FreePBX Distro
FreePBX 13.0.54
EndPoint Manager 13.0.20 (commercial license)
Phone: Cisco 7940 (phone works on another older freePBX)
Two network interfaces - one for our lan; one dedicated for the phones
I can ping the phone:
ping -c 3 192.168.160.105
PING 192.168.160.105 (192.168.160.105) 56(84) bytes of data.
64 bytes from 192.168.160.105: icmp_seq=1 ttl=64 time=0.888 ms
...
nmap from the freepbx finds the phone:
Nmap scan report for 192.168.160.105
Host is up (0.0030s latency).
All 1000 scanned ports on 192.168.160.105 are filtered
MAC Address: 00:1F:9E:24:4F:8D (Cisco Systems)
I configured a template for the phone. Brand “cisco”, available phones CP7940.
Under “Network Scan”, “Scan this Subnet” set to 192.168.160.0/24 and click “Scan This Subnet”:
No Devices Found
I suspect something with the template but not sure how to debug. Thanks for any help. – Bud
Tried to add the phone manually under extension mapping and that isn’t working either. A file for the phone (spa001f9e244f8d.xml) was created in /tftpboot. I did a packet capture on the phone network side and I can see the phone register with the dhcp server running on the freepbx (dbsmasq) and then request the files it needs from the tftp server. It requests in order:
You kind of answered your own question. The config files for the phone aren’t in the tftpboot directory. It’s been a long time since I used EPM, but isn’t there a step where you tell it to put all of the config files someplace?
That’s possible. When I tried to do a network scan for the phone, it isn’t found either. That said, the phone is a cisco 7940 and I added Cisco as the brand, created a template and added CP7940 as an “Available Phone”. Not sure what else I can do. – Bud
If you’re still wrestling with this, you could always try the ‘chan-sccp-b’ extension. It sits along side Asterisk (like DAHDI). I wrote a guide to installing and configuring it with Asterisk a couple of years ago and I still use it today (in fact, I just installed a new system with 10 SCCP phones a couple of weeks ago).
The nice thing is that all of the features of the phone (even the ones that are nerfed by the SIP load) work in the native mode. It’s an option - it might be a good choice for your environment.

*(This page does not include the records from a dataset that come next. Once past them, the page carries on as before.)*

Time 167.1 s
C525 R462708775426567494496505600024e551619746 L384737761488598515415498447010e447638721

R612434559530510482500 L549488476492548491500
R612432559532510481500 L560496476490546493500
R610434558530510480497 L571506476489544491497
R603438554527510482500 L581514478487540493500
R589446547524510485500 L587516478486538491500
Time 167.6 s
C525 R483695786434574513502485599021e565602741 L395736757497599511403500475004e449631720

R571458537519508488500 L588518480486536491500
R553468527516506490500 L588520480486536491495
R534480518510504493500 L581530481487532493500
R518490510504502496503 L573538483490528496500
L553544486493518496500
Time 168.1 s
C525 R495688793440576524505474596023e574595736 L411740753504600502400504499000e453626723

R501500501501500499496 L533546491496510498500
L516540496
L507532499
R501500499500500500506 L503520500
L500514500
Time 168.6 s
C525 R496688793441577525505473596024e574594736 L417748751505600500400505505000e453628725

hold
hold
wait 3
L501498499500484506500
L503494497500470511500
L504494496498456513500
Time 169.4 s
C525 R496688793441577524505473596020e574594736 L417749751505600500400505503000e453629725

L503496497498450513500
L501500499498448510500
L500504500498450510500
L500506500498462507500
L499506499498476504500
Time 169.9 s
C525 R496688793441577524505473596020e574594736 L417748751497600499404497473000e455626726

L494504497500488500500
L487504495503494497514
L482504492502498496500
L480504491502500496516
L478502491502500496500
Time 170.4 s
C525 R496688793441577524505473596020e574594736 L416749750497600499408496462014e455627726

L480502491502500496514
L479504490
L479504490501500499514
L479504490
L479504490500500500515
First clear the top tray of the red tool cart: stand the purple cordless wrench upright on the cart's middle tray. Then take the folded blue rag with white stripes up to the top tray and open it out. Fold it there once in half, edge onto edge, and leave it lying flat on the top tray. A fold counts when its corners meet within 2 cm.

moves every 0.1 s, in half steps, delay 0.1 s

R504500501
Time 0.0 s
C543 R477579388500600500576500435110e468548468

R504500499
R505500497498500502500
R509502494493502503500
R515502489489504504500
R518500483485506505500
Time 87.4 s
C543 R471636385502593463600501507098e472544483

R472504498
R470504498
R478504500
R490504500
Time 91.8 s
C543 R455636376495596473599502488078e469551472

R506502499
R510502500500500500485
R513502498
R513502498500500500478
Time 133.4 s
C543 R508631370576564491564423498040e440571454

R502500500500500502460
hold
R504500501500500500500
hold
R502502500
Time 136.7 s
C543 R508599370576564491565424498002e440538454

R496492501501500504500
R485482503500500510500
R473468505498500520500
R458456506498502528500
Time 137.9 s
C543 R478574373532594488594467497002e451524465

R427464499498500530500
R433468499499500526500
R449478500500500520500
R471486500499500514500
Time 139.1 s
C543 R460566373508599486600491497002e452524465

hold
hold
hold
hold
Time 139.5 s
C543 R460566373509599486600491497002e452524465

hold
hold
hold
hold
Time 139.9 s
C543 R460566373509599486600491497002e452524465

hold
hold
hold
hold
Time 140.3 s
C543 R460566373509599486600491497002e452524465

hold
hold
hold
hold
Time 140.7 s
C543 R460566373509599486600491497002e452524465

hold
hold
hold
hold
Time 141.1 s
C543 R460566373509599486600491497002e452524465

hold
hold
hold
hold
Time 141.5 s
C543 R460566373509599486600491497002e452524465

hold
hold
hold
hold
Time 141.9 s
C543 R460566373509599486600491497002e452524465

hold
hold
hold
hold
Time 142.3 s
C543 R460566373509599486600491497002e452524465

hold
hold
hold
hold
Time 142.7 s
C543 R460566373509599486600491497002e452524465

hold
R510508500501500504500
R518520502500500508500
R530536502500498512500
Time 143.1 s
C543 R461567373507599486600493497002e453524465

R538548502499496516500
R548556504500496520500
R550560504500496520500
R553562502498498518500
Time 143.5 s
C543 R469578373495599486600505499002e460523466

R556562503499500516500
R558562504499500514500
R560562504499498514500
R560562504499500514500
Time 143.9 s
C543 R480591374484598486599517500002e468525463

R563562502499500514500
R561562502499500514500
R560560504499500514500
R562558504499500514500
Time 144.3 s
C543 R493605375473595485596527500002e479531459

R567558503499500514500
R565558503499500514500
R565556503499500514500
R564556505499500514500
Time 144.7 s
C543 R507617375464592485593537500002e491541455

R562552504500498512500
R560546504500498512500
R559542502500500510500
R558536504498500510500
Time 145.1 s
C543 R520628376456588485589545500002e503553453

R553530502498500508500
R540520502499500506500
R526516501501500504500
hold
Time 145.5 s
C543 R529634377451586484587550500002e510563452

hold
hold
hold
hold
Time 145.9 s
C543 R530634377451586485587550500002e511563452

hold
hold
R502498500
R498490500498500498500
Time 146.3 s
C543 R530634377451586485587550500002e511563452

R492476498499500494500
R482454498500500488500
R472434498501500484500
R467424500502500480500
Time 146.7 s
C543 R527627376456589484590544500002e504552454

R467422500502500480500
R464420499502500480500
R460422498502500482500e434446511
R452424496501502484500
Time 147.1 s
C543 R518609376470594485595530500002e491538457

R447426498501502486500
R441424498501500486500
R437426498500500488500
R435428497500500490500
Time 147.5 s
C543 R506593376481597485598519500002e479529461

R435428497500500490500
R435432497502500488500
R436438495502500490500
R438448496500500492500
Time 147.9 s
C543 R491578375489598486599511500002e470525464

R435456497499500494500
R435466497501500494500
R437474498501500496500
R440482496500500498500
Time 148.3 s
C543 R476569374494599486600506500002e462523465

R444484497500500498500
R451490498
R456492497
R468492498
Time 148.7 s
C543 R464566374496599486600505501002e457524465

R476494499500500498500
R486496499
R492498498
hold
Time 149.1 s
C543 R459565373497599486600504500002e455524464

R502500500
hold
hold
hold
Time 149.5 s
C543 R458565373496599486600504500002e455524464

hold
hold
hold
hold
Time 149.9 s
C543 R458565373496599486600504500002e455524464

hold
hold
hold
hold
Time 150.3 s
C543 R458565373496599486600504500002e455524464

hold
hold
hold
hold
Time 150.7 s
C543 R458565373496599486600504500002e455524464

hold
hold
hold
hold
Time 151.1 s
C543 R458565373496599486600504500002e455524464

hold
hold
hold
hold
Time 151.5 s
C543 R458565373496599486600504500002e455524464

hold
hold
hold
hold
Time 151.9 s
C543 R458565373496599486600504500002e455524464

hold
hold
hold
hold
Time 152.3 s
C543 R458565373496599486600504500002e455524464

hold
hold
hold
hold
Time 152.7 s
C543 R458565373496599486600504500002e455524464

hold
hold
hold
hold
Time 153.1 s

Well I sort of put my migration to the side for a little bit. All my phones are already converted to sip so not sure I want to go back to SCCP… I had the Cisco 7940 phone working OK with the SIP driver. Then I saw that the recommended sip driver is PJSIP. I tried switching to the that but then I found that the PJSIM doesn’t play nice with the Cisco 7940’s (registration problems). Evidently, there are workarounds but so far they haven’t worked for me. Ideally I’d get the phones working with PJSIP but I may need to switch back to SIP. – Bud
Thanks @cynjut! Password length was the issue with registration. Was using a 12 character password. Changed to 8 and now it registers. Now on to my trunks with voip.ms … – Bud
@cynjut Are you willing to share your chan-sccp-b guide? I am just starting the process of migrating Cisco 7942/7946 handsets to Asterisk (FreePBX) from a CUCM and would be very interested in keeping them SCCP to minimize the end users impact.
Please let me know if I can obtain a copy of your guide.
The Chan-SCCP-B driver wiki HERE has the links to everything you need to use and setup Chan-SCCP-B. The 8th or 9th item down the list on the main page is about using the system with FreePBX.